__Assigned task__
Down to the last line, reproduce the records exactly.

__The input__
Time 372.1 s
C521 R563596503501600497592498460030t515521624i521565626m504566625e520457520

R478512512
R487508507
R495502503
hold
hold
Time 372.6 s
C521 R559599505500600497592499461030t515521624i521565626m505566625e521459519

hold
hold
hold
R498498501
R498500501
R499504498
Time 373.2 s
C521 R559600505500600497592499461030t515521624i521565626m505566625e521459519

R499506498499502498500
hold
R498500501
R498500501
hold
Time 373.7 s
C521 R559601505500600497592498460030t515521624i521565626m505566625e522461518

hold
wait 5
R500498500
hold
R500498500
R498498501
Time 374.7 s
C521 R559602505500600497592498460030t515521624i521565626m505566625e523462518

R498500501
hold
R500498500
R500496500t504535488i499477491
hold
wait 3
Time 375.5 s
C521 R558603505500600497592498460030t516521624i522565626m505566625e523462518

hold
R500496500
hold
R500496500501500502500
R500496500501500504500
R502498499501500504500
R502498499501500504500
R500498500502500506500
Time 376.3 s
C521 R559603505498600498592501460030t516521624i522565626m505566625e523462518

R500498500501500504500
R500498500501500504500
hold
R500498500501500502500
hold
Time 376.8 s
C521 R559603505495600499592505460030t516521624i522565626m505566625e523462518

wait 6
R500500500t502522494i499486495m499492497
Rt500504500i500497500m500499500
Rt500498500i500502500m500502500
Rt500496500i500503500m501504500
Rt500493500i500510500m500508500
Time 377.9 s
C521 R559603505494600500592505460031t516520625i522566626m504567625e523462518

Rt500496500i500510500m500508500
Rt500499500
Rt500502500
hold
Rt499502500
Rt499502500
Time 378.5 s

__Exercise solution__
Time 372.1 s
C521 R563596503501600497592498460030t515521624i521565626m504566625e520457520

R478512512
R487508507
R495502503
hold
hold
Time 372.6 s
C521 R559599505500600497592499461030t515521624i521565626m505566625e521459519

hold
hold
hold
R498498501
R498500501
R499504498
Time 373.2 s
C521 R559600505500600497592499461030t515521624i521565626m505566625e521459519

R499506498499502498500
hold
R498500501
R498500501
hold
Time 373.7 s
C521 R559601505500600497592498460030t515521624i521565626m505566625e522461518

hold
wait 5
R500498500
hold
R500498500
R498498501
Time 374.7 s
C521 R559602505500600497592498460030t515521624i521565626m505566625e523462518

R498500501
hold
R500498500
R500496500t504535488i499477491
hold
wait 3
Time 375.5 s
C521 R558603505500600497592498460030t516521624i522565626m505566625e523462518

hold
R500496500
hold
R500496500501500502500
R500496500501500504500
R502498499501500504500
R502498499501500504500
R500498500502500506500
Time 376.3 s
C521 R559603505498600498592501460030t516521624i522565626m505566625e523462518

R500498500501500504500
R500498500501500504500
hold
R500498500501500502500
hold
Time 376.8 s
C521 R559603505495600499592505460030t516521624i522565626m505566625e523462518

wait 6
R500500500t502522494i499486495m499492497
Rt500504500i500497500m500499500
Rt500498500i500502500m500502500
Rt500496500i500503500m501504500
Rt500493500i500510500m500508500
Time 377.9 s
C521 R559603505494600500592505460031t516520625i522566626m504567625e523462518

Rt500496500i500510500m500508500
Rt500499500
Rt500502500
hold
Rt499502500
Rt499502500
Time 378.5 s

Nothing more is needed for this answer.